Neither Mr. Hamdi nor anyone else connected with the institute could be reached for comment today; a call placed to the lawyer for the organization late in the day was not returned. But in the past, officials of the institute have denied that any of its money supports terrorist activities.

Dean Boyd, a spokesman for the Customs Service, one of the agencies involved in the raids, declined to comment on them. So did Frank Shults, a spokesman for the office of the United States attorney for Northern Virginia. The Treasury Department's press release said no further information about the search warrants could be disclosed.

But officials and others familiar with the inquiry said the government was collecting bank records and other financial information about several groups, including the SAAR Foundation, which, though officially dissolved in 2000, until recently maintained an office at the 555 Grove Street address.

Officials said SAAR had been financed in large part by Suleiman Abdel Aziz al-Rajhi, a Saudi banker and financier who is said to be close to the Saudi ruling family. Mr. Rajhi, among other things, is said to have an indirect financial interest in Piedmont Poultry, in Gainesville, Ga., which federal agents also raided today. The Treasury Department said the raids had involved more than 150 agents and officers of the Customs Service, the Internal Revenue Service and several other Treasury agencies. Local police departments in Virginia assisted. The Treasury Department statement said the offices and residences that were targets of the raids had been searched, and material from them seized, without incident. It said federal investigators had begun processing the resulting evidence. The statement also noted that no one was arrested during the raids and that affidavits filed in support of the seizures were under court seal.

Steven Emerson, a terrorism expert, focused on 555 Grove Street in his new book, "American Jihad: Terrorists Among Us." In the book, Mr. Emerson listed several charities at that address, including the SAAR Foundation and Safa Trust, which was also raided today, as organizations that had financed groups and individuals connected to terrorism. In an interview, Mr. Emerson said he believed that the raids were aimed at helping the government collect information about how money that finances terrorism is laundered through Islamic charities in the United States. Such cases are very difficult to prove and prosecute, he said.

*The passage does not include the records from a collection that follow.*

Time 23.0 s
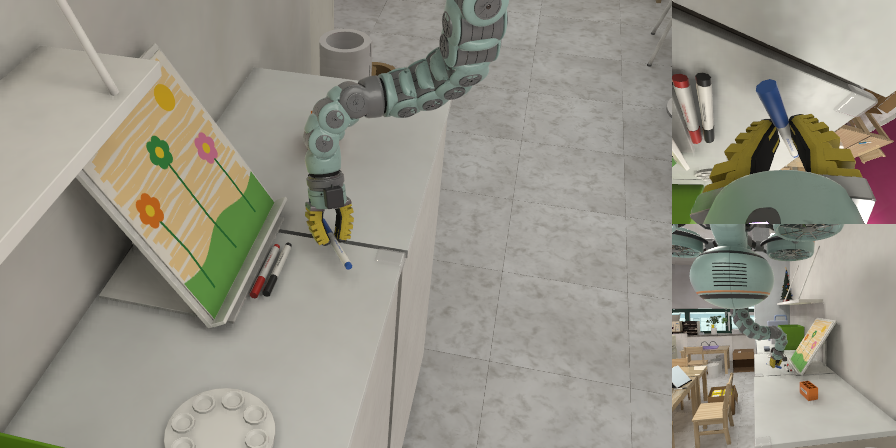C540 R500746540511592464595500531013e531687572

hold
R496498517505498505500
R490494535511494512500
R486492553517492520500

Officials confirmed today that the government was seeking information about possible money-laundering not just for Al Qaeda, but also for what the State Department describes as other terrorist groups.

These include the Palestinian military group Hamas, which claims responsibility for the scores of suicide bombings in Israel, and Palestinian Islamic Jihad, which is also suspected of having raised money for its activities through humanitarian groups operating in the United States. In 1996, Congress passed a law making it a crime to raise money for terrorist groups, even if the money is not directly used to support terrorism.